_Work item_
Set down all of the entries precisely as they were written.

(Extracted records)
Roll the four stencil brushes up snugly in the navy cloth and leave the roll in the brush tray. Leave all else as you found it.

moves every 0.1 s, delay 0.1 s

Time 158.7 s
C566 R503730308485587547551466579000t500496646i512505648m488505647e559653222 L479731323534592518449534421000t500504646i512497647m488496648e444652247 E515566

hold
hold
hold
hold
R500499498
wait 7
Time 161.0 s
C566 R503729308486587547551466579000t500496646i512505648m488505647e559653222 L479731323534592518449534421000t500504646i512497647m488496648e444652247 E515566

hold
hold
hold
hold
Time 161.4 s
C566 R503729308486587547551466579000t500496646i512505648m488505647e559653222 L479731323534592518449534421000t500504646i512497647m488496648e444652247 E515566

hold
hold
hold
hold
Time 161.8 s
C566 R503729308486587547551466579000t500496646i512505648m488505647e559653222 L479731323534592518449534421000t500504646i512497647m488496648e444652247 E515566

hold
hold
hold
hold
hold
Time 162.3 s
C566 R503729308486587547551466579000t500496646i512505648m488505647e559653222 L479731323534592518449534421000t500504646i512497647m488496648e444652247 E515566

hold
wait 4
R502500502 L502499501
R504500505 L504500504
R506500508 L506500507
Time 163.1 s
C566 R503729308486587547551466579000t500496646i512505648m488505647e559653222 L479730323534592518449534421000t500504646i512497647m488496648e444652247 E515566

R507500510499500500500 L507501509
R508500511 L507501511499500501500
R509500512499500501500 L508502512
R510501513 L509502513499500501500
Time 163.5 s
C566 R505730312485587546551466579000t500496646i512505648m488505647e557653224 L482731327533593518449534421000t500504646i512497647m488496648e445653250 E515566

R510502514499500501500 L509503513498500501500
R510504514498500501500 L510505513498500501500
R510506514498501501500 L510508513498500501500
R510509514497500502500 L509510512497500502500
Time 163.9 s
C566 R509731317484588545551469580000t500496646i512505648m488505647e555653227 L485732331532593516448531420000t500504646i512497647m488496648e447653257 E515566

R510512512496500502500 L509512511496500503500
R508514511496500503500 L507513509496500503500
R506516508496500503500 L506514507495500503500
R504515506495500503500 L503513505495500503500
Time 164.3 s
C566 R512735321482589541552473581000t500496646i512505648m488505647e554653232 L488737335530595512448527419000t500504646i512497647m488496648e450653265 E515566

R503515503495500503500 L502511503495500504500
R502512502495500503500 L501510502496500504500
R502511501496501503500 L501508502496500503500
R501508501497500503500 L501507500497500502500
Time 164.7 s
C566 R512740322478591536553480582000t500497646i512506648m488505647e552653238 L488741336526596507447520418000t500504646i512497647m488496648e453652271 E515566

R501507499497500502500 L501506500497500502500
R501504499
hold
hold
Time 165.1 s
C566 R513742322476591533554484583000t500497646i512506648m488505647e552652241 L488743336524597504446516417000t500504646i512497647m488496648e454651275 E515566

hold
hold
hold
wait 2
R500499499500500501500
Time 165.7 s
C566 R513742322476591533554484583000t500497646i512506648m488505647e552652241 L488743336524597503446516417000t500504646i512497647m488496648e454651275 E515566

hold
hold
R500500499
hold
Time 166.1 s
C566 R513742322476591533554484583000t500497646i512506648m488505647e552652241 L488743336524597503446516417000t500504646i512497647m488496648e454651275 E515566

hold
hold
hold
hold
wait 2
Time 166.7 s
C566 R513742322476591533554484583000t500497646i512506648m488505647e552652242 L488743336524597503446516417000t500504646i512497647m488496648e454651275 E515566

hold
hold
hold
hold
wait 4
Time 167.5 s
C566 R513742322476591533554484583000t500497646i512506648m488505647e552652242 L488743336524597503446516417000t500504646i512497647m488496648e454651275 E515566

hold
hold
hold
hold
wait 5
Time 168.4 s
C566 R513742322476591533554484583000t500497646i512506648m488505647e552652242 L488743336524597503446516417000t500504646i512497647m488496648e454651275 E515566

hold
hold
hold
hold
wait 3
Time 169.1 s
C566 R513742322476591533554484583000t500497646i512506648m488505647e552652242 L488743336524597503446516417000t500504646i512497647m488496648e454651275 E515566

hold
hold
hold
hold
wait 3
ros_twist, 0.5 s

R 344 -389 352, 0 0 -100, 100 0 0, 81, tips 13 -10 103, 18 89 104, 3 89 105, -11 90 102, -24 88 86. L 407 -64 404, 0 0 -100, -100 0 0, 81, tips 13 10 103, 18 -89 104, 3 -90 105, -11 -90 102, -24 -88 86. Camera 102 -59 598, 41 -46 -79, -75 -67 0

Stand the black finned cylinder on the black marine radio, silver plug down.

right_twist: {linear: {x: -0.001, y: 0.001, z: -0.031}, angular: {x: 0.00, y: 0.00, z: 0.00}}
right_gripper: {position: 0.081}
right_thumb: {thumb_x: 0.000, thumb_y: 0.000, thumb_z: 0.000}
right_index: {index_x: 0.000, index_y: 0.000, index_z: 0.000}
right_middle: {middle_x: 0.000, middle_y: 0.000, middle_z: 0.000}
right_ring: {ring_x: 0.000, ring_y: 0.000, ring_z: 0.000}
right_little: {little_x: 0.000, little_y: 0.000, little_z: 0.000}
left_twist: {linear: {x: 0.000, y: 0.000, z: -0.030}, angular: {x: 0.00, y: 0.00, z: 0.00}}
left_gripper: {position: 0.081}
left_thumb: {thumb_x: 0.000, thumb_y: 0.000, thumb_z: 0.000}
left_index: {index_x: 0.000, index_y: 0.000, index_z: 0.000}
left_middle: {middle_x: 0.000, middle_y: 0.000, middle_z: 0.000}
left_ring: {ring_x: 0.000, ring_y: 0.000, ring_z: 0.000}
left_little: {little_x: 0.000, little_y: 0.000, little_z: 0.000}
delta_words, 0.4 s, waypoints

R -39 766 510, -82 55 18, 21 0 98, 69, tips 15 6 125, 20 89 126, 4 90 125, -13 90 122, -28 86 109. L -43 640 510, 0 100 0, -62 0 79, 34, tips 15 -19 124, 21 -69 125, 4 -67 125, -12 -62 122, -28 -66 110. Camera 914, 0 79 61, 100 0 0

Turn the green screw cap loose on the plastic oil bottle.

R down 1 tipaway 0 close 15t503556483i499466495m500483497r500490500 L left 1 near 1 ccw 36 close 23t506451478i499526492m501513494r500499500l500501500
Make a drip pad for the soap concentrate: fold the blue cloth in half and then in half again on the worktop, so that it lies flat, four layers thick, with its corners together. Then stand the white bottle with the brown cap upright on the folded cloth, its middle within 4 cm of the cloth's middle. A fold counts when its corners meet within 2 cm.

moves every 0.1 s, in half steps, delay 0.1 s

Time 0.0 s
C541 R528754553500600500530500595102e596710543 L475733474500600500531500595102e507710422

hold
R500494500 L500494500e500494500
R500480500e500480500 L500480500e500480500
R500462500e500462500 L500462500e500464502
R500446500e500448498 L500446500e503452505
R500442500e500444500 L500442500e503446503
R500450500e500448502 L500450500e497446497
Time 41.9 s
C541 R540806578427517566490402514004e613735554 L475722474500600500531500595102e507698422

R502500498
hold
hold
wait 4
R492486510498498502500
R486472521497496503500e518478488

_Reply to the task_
Roll the four stencil brushes up snugly in the navy cloth and leave the roll in the brush tray. Leave all else as you found it.

moves every 0.1 s, delay 0.1 s

Time 158.7 s
C566 R503730308485587547551466579000t500496646i512505648m488505647e559653222 L479731323534592518449534421000t500504646i512497647m488496648e444652247 E515566

hold
hold
hold
hold
R500499498
wait 7
Time 161.0 s
C566 R503729308486587547551466579000t500496646i512505648m488505647e559653222 L479731323534592518449534421000t500504646i512497647m488496648e444652247 E515566

hold
hold
hold
hold
Time 161.4 s
C566 R503729308486587547551466579000t500496646i512505648m488505647e559653222 L479731323534592518449534421000t500504646i512497647m488496648e444652247 E515566

hold
hold
hold
hold
Time 161.8 s
C566 R503729308486587547551466579000t500496646i512505648m488505647e559653222 L479731323534592518449534421000t500504646i512497647m488496648e444652247 E515566

hold
hold
hold
hold
hold
Time 162.3 s
C566 R503729308486587547551466579000t500496646i512505648m488505647e559653222 L479731323534592518449534421000t500504646i512497647m488496648e444652247 E515566

hold
wait 4
R502500502 L502499501
R504500505 L504500504
R506500508 L506500507
Time 163.1 s
C566 R503729308486587547551466579000t500496646i512505648m488505647e559653222 L479730323534592518449534421000t500504646i512497647m488496648e444652247 E515566

R507500510499500500500 L507501509
R508500511 L507501511499500501500
R509500512499500501500 L508502512
R510501513 L509502513499500501500
Time 163.5 s
C566 R505730312485587546551466579000t500496646i512505648m488505647e557653224 L482731327533593518449534421000t500504646i512497647m488496648e445653250 E515566

R510502514499500501500 L509503513498500501500
R510504514498500501500 L510505513498500501500
R510506514498501501500 L510508513498500501500
R510509514497500502500 L509510512497500502500
Time 163.9 s
C566 R509731317484588545551469580000t500496646i512505648m488505647e555653227 L485732331532593516448531420000t500504646i512497647m488496648e447653257 E515566

R510512512496500502500 L509512511496500503500
R508514511496500503500 L507513509496500503500
R506516508496500503500 L506514507495500503500
R504515506495500503500 L503513505495500503500
Time 164.3 s
C566 R512735321482589541552473581000t500496646i512505648m488505647e554653232 L488737335530595512448527419000t500504646i512497647m488496648e450653265 E515566

R503515503495500503500 L502511503495500504500
R502512502495500503500 L501510502496500504500
R502511501496501503500 L501508502496500503500
R501508501497500503500 L501507500497500502500
Time 164.7 s
C566 R512740322478591536553480582000t500497646i512506648m488505647e552653238 L488741336526596507447520418000t500504646i512497647m488496648e453652271 E515566

R501507499497500502500 L501506500497500502500
R501504499
hold
hold
Time 165.1 s
C566 R513742322476591533554484583000t500497646i512506648m488505647e552652241 L488743336524597504446516417000t500504646i512497647m488496648e454651275 E515566

hold
hold
hold
wait 2
R500499499500500501500
Time 165.7 s
C566 R513742322476591533554484583000t500497646i512506648m488505647e552652241 L488743336524597503446516417000t500504646i512497647m488496648e454651275 E515566

hold
hold
R500500499
hold
Time 166.1 s
C566 R513742322476591533554484583000t500497646i512506648m488505647e552652241 L488743336524597503446516417000t500504646i512497647m488496648e454651275 E515566

hold
hold
hold
hold
wait 2
Time 166.7 s
C566 R513742322476591533554484583000t500497646i512506648m488505647e552652242 L488743336524597503446516417000t500504646i512497647m488496648e454651275 E515566

hold
hold
hold
hold
wait 4
Time 167.5 s
C566 R513742322476591533554484583000t500497646i512506648m488505647e552652242 L488743336524597503446516417000t500504646i512497647m488496648e454651275 E515566

hold
hold
hold
hold
wait 5
Time 168.4 s
C566 R513742322476591533554484583000t500497646i512506648m488505647e552652242 L488743336524597503446516417000t500504646i512497647m488496648e454651275 E515566

hold
hold
hold
hold
wait 3
Time 169.1 s
C566 R513742322476591533554484583000t500497646i512506648m488505647e552652242 L488743336524597503446516417000t500504646i512497647m488496648e454651275 E515566

hold
hold
hold
hold
wait 3
ros_twist, 0.5 s

R 344 -389 352, 0 0 -100, 100 0 0, 81, tips 13 -10 103, 18 89 104, 3 89 105, -11 90 102, -24 88 86. L 407 -64 404, 0 0 -100, -100 0 0, 81, tips 13 10 103, 18 -89 104, 3 -90 105, -11 -90 102, -24 -88 86. Camera 102 -59 598, 41 -46 -79, -75 -67 0

Stand the black finned cylinder on the black marine radio, silver plug down.

right_twist: {linear: {x: -0.001, y: 0.001, z: -0.031}, angular: {x: 0.00, y: 0.00, z: 0.00}}
right_gripper: {position: 0.081}
right_thumb: {thumb_x: 0.000, thumb_y: 0.000, thumb_z: 0.000}
right_index: {index_x: 0.000, index_y: 0.000, index_z: 0.000}
right_middle: {middle_x: 0.000, middle_y: 0.000, middle_z: 0.000}
right_ring: {ring_x: 0.000, ring_y: 0.000, ring_z: 0.000}
right_little: {little_x: 0.000, little_y: 0.000, little_z: 0.000}
left_twist: {linear: {x: 0.000, y: 0.000, z: -0.030}, angular: {x: 0.00, y: 0.00, z: 0.00}}
left_gripper: {position: 0.081}
left_thumb: {thumb_x: 0.000, thumb_y: 0.000, thumb_z: 0.000}
left_index: {index_x: 0.000, index_y: 0.000, index_z: 0.000}
left_middle: {middle_x: 0.000, middle_y: 0.000, middle_z: 0.000}
left_ring: {ring_x: 0.000, ring_y: 0.000, ring_z: 0.000}
left_little: {little_x: 0.000, little_y: 0.000, little_z: 0.000}
delta_words, 0.4 s, waypoints

R -39 766 510, -82 55 18, 21 0 98, 69, tips 15 6 125, 20 89 126, 4 90 125, -13 90 122, -28 86 109. L -43 640 510, 0 100 0, -62 0 79, 34, tips 15 -19 124, 21 -69 125, 4 -67 125, -12 -62 122, -28 -66 110. Camera 914, 0 79 61, 100 0 0

Turn the green screw cap loose on the plastic oil bottle.

R down 1 tipaway 0 close 15t503556483i499466495m500483497r500490500 L left 1 near 1 ccw 36 close 23t506451478i499526492m501513494r500499500l500501500
Make a drip pad for the soap concentrate: fold the blue cloth in half and then in half again on the worktop, so that it lies flat, four layers thick, with its corners together. Then stand the white bottle with the brown cap upright on the folded cloth, its middle within 4 cm of the cloth's middle. A fold counts when its corners meet within 2 cm.

moves every 0.1 s, in half steps, delay 0.1 s

Time 0.0 s
C541 R528754553500600500530500595102e596710543 L475733474500600500531500595102e507710422

hold
R500494500 L500494500e500494500
R500480500e500480500 L500480500e500480500
R500462500e500462500 L500462500e500464502
R500446500e500448498 L500446500e503452505
R500442500e500444500 L500442500e503446503
R500450500e500448502 L500450500e497446497
Time 41.9 s
C541 R540806578427517566490402514004e613735554 L475722474500600500531500595102e507698422

R502500498
hold
hold
wait 4
R492486510498498502500
R486472521497496503500e518478488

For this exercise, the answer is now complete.